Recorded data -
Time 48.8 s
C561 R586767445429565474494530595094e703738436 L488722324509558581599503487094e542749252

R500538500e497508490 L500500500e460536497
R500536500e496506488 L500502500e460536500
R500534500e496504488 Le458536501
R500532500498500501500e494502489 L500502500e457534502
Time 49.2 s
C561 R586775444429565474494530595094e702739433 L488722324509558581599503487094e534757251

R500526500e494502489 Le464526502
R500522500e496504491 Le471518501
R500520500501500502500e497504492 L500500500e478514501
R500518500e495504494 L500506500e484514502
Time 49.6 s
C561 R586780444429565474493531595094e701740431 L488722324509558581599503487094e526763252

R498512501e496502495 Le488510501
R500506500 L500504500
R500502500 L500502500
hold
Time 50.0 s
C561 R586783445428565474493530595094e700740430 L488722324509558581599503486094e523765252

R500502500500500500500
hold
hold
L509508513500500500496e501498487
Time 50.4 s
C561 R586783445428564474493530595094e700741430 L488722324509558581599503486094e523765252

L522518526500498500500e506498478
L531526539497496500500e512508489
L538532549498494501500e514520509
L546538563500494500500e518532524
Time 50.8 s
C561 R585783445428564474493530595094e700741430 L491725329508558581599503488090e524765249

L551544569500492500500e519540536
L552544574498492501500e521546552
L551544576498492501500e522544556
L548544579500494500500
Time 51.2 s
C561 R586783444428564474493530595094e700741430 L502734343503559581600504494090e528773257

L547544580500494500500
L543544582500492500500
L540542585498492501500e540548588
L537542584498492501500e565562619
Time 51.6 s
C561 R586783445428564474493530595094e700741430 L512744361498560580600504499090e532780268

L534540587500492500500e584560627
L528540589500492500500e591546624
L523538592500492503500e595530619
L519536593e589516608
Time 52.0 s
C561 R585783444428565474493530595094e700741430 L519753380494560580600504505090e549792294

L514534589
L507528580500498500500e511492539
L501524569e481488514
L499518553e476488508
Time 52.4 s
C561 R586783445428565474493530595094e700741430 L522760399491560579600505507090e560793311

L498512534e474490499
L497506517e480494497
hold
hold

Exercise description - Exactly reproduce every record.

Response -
Time 48.8 s
C561 R586767445429565474494530595094e703738436 L488722324509558581599503487094e542749252

R500538500e497508490 L500500500e460536497
R500536500e496506488 L500502500e460536500
R500534500e496504488 Le458536501
R500532500498500501500e494502489 L500502500e457534502
Time 49.2 s
C561 R586775444429565474494530595094e702739433 L488722324509558581599503487094e534757251

R500526500e494502489 Le464526502
R500522500e496504491 Le471518501
R500520500501500502500e497504492 L500500500e478514501
R500518500e495504494 L500506500e484514502
Time 49.6 s
C561 R586780444429565474493531595094e701740431 L488722324509558581599503487094e526763252

R498512501e496502495 Le488510501
R500506500 L500504500
R500502500 L500502500
hold
Time 50.0 s
C561 R586783445428565474493530595094e700740430 L488722324509558581599503486094e523765252

R500502500500500500500
hold
hold
L509508513500500500496e501498487
Time 50.4 s
C561 R586783445428564474493530595094e700741430 L488722324509558581599503486094e523765252

L522518526500498500500e506498478
L531526539497496500500e512508489
L538532549498494501500e514520509
L546538563500494500500e518532524
Time 50.8 s
C561 R585783445428564474493530595094e700741430 L491725329508558581599503488090e524765249

L551544569500492500500e519540536
L552544574498492501500e521546552
L551544576498492501500e522544556
L548544579500494500500
Time 51.2 s
C561 R586783444428564474493530595094e700741430 L502734343503559581600504494090e528773257

L547544580500494500500
L543544582500492500500
L540542585498492501500e540548588
L537542584498492501500e565562619
Time 51.6 s
C561 R586783445428564474493530595094e700741430 L512744361498560580600504499090e532780268

L534540587500492500500e584560627
L528540589500492500500e591546624
L523538592500492503500e595530619
L519536593e589516608
Time 52.0 s
C561 R585783444428565474493530595094e700741430 L519753380494560580600504505090e549792294

L514534589
L507528580500498500500e511492539
L501524569e481488514
L499518553e476488508
Time 52.4 s
C561 R586783445428565474493530595094e700741430 L522760399491560579600505507090e560793311

L498512534e474490499
L497506517e480494497
hold
hold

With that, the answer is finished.